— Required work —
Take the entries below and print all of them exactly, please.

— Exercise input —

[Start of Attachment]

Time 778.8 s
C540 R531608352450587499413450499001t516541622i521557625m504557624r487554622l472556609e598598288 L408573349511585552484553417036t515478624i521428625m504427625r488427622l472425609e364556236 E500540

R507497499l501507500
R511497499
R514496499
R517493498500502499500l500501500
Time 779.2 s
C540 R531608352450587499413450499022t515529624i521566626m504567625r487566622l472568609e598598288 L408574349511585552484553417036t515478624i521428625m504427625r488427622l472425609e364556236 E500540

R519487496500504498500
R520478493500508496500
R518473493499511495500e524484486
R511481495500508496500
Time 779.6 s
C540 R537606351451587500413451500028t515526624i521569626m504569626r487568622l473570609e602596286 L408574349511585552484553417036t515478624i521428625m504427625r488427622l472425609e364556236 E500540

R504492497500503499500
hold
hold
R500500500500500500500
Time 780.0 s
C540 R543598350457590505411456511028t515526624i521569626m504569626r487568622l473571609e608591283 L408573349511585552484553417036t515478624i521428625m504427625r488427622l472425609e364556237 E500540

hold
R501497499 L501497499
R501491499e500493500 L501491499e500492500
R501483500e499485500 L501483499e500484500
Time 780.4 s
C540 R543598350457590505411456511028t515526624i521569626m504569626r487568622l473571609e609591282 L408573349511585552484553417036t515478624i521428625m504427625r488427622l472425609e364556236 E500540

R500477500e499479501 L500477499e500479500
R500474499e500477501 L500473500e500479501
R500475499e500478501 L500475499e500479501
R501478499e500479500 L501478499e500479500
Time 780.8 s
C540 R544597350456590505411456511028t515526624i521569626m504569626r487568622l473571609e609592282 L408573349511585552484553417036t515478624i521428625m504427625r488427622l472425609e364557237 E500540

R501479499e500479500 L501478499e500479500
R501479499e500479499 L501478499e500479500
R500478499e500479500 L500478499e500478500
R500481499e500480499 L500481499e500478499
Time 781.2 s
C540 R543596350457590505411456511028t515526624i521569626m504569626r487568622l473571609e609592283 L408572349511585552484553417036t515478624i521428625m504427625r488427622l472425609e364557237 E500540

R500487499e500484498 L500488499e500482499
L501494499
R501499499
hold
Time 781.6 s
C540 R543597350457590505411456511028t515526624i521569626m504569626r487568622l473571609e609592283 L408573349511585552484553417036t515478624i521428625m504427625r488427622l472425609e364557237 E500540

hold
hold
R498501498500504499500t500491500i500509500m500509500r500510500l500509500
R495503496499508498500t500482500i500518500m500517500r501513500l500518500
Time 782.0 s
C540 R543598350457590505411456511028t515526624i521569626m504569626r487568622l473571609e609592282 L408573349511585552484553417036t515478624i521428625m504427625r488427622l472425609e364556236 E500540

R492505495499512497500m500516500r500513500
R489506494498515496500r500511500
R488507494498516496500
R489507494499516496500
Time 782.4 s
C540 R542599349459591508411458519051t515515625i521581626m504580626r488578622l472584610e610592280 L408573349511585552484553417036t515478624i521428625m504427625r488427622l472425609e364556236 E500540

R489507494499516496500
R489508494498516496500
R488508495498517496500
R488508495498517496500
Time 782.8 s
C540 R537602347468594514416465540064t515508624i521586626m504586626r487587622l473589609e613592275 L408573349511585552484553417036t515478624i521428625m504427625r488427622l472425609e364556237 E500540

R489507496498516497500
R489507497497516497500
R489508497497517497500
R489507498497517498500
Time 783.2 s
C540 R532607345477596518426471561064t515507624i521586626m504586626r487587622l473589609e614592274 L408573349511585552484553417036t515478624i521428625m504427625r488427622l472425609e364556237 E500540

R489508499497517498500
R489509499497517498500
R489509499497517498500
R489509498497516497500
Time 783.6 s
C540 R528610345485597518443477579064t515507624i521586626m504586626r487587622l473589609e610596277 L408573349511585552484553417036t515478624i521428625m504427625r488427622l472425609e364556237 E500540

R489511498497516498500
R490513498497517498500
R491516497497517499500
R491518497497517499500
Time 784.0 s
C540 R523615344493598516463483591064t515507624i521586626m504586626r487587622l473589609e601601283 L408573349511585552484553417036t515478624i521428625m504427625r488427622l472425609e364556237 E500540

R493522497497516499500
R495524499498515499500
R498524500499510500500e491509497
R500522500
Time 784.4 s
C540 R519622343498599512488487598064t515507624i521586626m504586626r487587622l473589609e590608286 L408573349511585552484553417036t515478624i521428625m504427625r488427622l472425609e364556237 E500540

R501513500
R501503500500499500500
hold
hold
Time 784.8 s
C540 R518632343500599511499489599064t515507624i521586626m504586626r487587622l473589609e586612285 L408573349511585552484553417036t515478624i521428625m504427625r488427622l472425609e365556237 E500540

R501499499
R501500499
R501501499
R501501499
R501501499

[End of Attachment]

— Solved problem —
Time 778.8 s
C540 R531608352450587499413450499001t516541622i521557625m504557624r487554622l472556609e598598288 L408573349511585552484553417036t515478624i521428625m504427625r488427622l472425609e364556236 E500540

R507497499l501507500
R511497499
R514496499
R517493498500502499500l500501500
Time 779.2 s
C540 R531608352450587499413450499022t515529624i521566626m504567625r487566622l472568609e598598288 L408574349511585552484553417036t515478624i521428625m504427625r488427622l472425609e364556236 E500540

R519487496500504498500
R520478493500508496500
R518473493499511495500e524484486
R511481495500508496500
Time 779.6 s
C540 R537606351451587500413451500028t515526624i521569626m504569626r487568622l473570609e602596286 L408574349511585552484553417036t515478624i521428625m504427625r488427622l472425609e364556236 E500540

R504492497500503499500
hold
hold
R500500500500500500500
Time 780.0 s
C540 R543598350457590505411456511028t515526624i521569626m504569626r487568622l473571609e608591283 L408573349511585552484553417036t515478624i521428625m504427625r488427622l472425609e364556237 E500540

hold
R501497499 L501497499
R501491499e500493500 L501491499e500492500
R501483500e499485500 L501483499e500484500
Time 780.4 s
C540 R543598350457590505411456511028t515526624i521569626m504569626r487568622l473571609e609591282 L408573349511585552484553417036t515478624i521428625m504427625r488427622l472425609e364556236 E500540

R500477500e499479501 L500477499e500479500
R500474499e500477501 L500473500e500479501
R500475499e500478501 L500475499e500479501
R501478499e500479500 L501478499e500479500
Time 780.8 s
C540 R544597350456590505411456511028t515526624i521569626m504569626r487568622l473571609e609592282 L408573349511585552484553417036t515478624i521428625m504427625r488427622l472425609e364557237 E500540

R501479499e500479500 L501478499e500479500
R501479499e500479499 L501478499e500479500
R500478499e500479500 L500478499e500478500
R500481499e500480499 L500481499e500478499
Time 781.2 s
C540 R543596350457590505411456511028t515526624i521569626m504569626r487568622l473571609e609592283 L408572349511585552484553417036t515478624i521428625m504427625r488427622l472425609e364557237 E500540

R500487499e500484498 L500488499e500482499
L501494499
R501499499
hold
Time 781.6 s
C540 R543597350457590505411456511028t515526624i521569626m504569626r487568622l473571609e609592283 L408573349511585552484553417036t515478624i521428625m504427625r488427622l472425609e364557237 E500540

hold
hold
R498501498500504499500t500491500i500509500m500509500r500510500l500509500
R495503496499508498500t500482500i500518500m500517500r501513500l500518500
Time 782.0 s
C540 R543598350457590505411456511028t515526624i521569626m504569626r487568622l473571609e609592282 L408573349511585552484553417036t515478624i521428625m504427625r488427622l472425609e364556236 E500540

R492505495499512497500m500516500r500513500
R489506494498515496500r500511500
R488507494498516496500
R489507494499516496500
Time 782.4 s
C540 R542599349459591508411458519051t515515625i521581626m504580626r488578622l472584610e610592280 L408573349511585552484553417036t515478624i521428625m504427625r488427622l472425609e364556236 E500540

R489507494499516496500
R489508494498516496500
R488508495498517496500
R488508495498517496500
Time 782.8 s
C540 R537602347468594514416465540064t515508624i521586626m504586626r487587622l473589609e613592275 L408573349511585552484553417036t515478624i521428625m504427625r488427622l472425609e364556237 E500540

R489507496498516497500
R489507497497516497500
R489508497497517497500
R489507498497517498500
Time 783.2 s
C540 R532607345477596518426471561064t515507624i521586626m504586626r487587622l473589609e614592274 L408573349511585552484553417036t515478624i521428625m504427625r488427622l472425609e364556237 E500540

R489508499497517498500
R489509499497517498500
R489509499497517498500
R489509498497516497500
Time 783.6 s
C540 R528610345485597518443477579064t515507624i521586626m504586626r487587622l473589609e610596277 L408573349511585552484553417036t515478624i521428625m504427625r488427622l472425609e364556237 E500540

R489511498497516498500
R490513498497517498500
R491516497497517499500
R491518497497517499500
Time 784.0 s
C540 R523615344493598516463483591064t515507624i521586626m504586626r487587622l473589609e601601283 L408573349511585552484553417036t515478624i521428625m504427625r488427622l472425609e364556237 E500540

R493522497497516499500
R495524499498515499500
R498524500499510500500e491509497
R500522500
Time 784.4 s
C540 R519622343498599512488487598064t515507624i521586626m504586626r487587622l473589609e590608286 L408573349511585552484553417036t515478624i521428625m504427625r488427622l472425609e364556237 E500540

R501513500
R501503500500499500500
hold
hold
Time 784.8 s
C540 R518632343500599511499489599064t515507624i521586626m504586626r487587622l473589609e586612285 L408573349511585552484553417036t515478624i521428625m504427625r488427622l472425609e365556237 E500540

R501499499
R501500499
R501501499
R501501499
R501501499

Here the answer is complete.